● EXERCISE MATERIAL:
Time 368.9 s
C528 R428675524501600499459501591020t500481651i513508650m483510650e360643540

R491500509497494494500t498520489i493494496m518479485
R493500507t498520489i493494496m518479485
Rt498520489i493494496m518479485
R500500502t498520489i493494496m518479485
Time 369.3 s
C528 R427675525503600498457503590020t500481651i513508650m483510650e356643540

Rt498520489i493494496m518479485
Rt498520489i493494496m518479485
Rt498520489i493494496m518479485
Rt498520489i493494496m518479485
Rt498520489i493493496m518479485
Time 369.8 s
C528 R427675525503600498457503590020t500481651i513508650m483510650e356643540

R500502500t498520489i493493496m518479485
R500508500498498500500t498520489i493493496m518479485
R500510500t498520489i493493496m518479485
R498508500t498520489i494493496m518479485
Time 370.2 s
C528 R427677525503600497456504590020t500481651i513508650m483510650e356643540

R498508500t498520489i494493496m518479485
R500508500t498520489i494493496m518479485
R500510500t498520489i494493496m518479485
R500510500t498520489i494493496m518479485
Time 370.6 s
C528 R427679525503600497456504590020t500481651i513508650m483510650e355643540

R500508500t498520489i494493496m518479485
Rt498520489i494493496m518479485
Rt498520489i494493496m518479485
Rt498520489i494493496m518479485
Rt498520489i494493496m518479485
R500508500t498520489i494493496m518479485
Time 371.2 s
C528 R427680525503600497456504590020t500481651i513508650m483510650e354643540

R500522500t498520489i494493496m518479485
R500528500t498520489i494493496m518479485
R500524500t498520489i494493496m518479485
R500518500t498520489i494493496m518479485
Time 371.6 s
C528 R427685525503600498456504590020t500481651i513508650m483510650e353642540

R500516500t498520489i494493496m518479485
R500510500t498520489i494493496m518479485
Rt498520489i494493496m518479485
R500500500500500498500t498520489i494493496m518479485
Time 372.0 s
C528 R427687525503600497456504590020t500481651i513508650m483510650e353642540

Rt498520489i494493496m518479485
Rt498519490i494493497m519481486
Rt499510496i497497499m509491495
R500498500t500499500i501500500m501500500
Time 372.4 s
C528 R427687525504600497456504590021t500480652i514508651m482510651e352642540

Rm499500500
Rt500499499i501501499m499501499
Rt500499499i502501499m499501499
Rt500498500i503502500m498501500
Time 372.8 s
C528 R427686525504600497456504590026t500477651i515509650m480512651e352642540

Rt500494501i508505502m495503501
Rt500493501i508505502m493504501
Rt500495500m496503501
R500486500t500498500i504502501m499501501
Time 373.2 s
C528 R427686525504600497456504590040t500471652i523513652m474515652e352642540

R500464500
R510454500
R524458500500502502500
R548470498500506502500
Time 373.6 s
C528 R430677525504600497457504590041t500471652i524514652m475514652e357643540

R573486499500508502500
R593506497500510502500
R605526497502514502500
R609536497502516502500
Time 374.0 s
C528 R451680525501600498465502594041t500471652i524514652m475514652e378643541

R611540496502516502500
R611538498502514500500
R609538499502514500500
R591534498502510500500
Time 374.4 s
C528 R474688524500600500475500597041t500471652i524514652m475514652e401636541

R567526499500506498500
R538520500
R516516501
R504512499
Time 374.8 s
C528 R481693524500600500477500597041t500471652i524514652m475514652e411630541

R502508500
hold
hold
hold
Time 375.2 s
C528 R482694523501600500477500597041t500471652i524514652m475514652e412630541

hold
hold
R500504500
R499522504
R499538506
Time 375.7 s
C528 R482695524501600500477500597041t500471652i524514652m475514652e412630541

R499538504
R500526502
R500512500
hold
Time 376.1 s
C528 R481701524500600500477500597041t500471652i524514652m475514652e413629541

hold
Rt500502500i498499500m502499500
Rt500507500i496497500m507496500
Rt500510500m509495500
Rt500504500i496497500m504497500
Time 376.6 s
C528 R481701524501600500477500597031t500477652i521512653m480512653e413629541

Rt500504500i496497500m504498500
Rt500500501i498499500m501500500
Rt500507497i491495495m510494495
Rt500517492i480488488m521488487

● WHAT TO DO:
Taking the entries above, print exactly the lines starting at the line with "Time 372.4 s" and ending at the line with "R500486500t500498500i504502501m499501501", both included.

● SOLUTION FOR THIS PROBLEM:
Time 372.4 s
C528 R427687525504600497456504590021t500480652i514508651m482510651e352642540

Rm499500500
Rt500499499i501501499m499501499
Rt500499499i502501499m499501499
Rt500498500i503502500m498501500
Time 372.8 s
C528 R427686525504600497456504590026t500477651i515509650m480512651e352642540

Rt500494501i508505502m495503501
Rt500493501i508505502m493504501
Rt500495500m496503501
R500486500t500498500i504502501m499501501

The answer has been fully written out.